Questo abbassarsi della Sapienza di Dio dalla grandezza del cielo per abitare in una tenda in mezzo agli uomini, questo adeguarsi della Parola eterna alla parola finita nostra, mi aiuta a verificare la mia piccola sapienza, se davvero è tale e non presuntuosa, la mia saggezza che è quella luce che mi è data per vivere bene la mia esistenza e stare accanto agli altri; mi aiuta ad essere semplice  e limpido nella mie parole senza cercare di fare colpo, adulare o far proseliti alle mie idee.

A volte tra noi usiamo parole distanti dai problemi della gente o parole distanti che si rifugiano nel passato, non parole umili e disinteressate; insomma discorsi alti che vogliono essere convincenti, e rifuggiamo dall’essere semplici e in seconda fila. Una parola “bassa”, umana, come quella che è diventata la Parola “alta”, eterna di Dio, a portata nostra.

Ognuno di noi fa uso di parole ogni giorno. Vigiliamo su di esse e sul nostro tono – e io chiedo aiuto a voi per quel che mi riguarda, deputato come sono a parlarvi spesso in pubblico e in privato - che può essere suadente e ingannevole, avido per accalappiare altri, o superbo, arrogante o scontroso e finisce per allontanarli. Oppure quante volte le nostre parole sono spente, senza affetto, senza passione, senza sentimento, parlano ma non accendono emozioni.

La Sapienza o la Misericordia che viene a noi in volto di uomo, in carne umana, in un linguaggio quotidiano, feriale, ci aiuti ad essere piccoli e veri nel nostro manifestarci.per rimanere nell’armonia, nella serenità, nella verità del Natale.










OMELIA

 
1° GENNAIO 2016

Un bambino ci è stato dato, il suo nome è principe di pace. Così nella notte di Natale le parole del profeta Isaia. E oggi i pastori risvegliati a questo avvenimento mentre facevano la guardia al loro gregge vanno, lo incontrano, e contemplano quell’umile segno: “Maria, Giuseppe e il bambino, adagiato nella mangiatoia”.

La pace data al mondo in un bambino: è un immagine, anzi un seme un po’ inconsueto, ma è significativo. Come nella semente è contenuta tutta la vitalità, la ricchezza, della pianta e dei suoi innumerevoli frutti, così anche in quel bambino Gesù vi è tutta la pace che Dio vuol dare all’umanità, tutta la ricchezza di benedizioni per questo mondo. Ma, sempre come semente, tale dono è affidato agli uomini e alle donne della terra perché sia custodito, coltivato, fatto crescere. La nostra pace è Gesù, lo conferma anche il nome che gli viene messo otto giorni dopo e che significa “Dio salva” e così sarà se lo accogliamo, lo invochiamo, lo ascoltiamo nella sua vita e nella sua parola.

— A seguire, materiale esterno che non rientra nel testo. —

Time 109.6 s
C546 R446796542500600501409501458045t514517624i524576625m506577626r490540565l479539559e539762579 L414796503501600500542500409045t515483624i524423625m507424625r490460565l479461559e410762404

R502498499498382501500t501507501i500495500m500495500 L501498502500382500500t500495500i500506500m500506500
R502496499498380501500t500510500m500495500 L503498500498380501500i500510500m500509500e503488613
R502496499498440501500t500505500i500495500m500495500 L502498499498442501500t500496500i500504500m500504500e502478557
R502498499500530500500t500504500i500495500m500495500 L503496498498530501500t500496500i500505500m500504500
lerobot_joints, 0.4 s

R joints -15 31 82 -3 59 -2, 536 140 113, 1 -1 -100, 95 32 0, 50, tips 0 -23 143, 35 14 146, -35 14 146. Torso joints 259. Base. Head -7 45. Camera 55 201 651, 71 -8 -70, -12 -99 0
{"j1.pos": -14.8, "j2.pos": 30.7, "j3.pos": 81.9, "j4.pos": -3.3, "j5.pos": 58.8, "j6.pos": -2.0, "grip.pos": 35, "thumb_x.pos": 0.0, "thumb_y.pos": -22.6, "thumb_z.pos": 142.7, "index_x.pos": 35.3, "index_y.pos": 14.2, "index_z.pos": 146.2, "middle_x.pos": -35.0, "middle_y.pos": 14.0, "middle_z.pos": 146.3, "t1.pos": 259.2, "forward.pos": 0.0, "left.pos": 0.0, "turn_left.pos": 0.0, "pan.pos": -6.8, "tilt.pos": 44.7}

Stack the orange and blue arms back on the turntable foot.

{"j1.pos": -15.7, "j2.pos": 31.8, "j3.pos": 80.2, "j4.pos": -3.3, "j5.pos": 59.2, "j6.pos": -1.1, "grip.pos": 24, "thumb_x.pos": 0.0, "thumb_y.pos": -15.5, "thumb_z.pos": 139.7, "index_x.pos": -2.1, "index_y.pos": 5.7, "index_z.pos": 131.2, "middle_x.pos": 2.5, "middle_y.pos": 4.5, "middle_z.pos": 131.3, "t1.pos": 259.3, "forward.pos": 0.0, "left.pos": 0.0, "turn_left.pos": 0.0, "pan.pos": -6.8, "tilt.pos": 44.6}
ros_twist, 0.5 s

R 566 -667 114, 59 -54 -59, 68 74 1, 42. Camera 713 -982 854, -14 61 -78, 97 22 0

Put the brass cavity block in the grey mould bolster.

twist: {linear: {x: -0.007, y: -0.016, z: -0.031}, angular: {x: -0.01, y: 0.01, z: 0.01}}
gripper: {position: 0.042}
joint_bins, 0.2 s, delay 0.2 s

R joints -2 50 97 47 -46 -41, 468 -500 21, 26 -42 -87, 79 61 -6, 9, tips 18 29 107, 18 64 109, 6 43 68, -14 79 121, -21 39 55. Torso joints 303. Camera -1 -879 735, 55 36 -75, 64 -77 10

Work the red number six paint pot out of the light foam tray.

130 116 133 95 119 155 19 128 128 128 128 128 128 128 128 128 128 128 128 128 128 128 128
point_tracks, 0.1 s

Perché Dio non è indifferente! A Dio importa dell’umanità, Dio non l’abbandona!  Dio è Misericordia , ha cuore per il nostro mondo, e ha mandato suo Figlio affinché abbia salvezza da tutto ciò che impedisce la vita, la felicità, la pace di tutti i suoi figli. Pure Maria, con Giuseppe accanto, è testimone di questa volontà di Dio, che l’ha coinvolta anche se non la comprende ancora appieno.

Gesù, volto del Padre misericordioso, ci è stato dato per aiutarci a vincere l’indifferenza che, scrive papa Francesco nel  suo messaggio per la giornata mondiale per la pace, umilia chi è nella prova, ci fa fare l’abitudine che rende distratti, ci fa freddi e insensibili alla sofferenza.

La prima forma di indifferenza è quella verso Dio. Pensiamo di essere gli autori di noi stessi; noi ci facciamo da noi; ci sentiamo autosufficienti, ci sostituiamo a Dio, lo riteniamo ininfluente, inutile. Arriviamo a non avere più bisogno né di Lui né di nessuno.

Poi c’è l’indifferenza nei confronti del prossimo. Siamo bene informati tra radio e giornali,Tv, ma siamo così abituati che rischia di non farci più né caldo né freddo  tutto quello che vediamo o sentiamo o leggiamo. Diventiamo tiepidi, conosciamo vagamente i drammi che affliggono l’umanità ma non ci sentiamo coinvolti, non viviamo la compassione. E poi diciamo: non è colpa nostra, non possiamo farci niente.

Non manca l’indifferenza verso questo nostro mondo, il creato che ci è dato, l’ ambiente che formiamo. Anche questa, dettata da interessi o comodità, mina una serena convivenza. Vivendo in una casa comune, non possiamo non interrogarci sul suo stato di salute. Inquinamento, sfruttamento la distruzione dell’ambiente, sono sovente frutto dell’indifferenza dell’uomo verso gli altri. Non tocca a me! 

Ritorniamo a volgere lo sguardo su Gesù. Messia di pace. E’ un neonato, è un bambino, è un piccolo, e anche quando crescerà non verranno meno la sua mitezza e fermezza a perseguire il progetto del Padre, la combattiva tenerezza del vangelo, misericordia di Dio e la sua giustizia che vuole l’uomo libero dal male.

“Dio è umile! Noi che siamo orgogliosi, pieni di vanità e ci crediamo grande cosa, siamo niente! Lui, il grande, è umile e si fa bambino. Questo è un vero mistero! Dio è umile.” (Udienza Papa Francesco) 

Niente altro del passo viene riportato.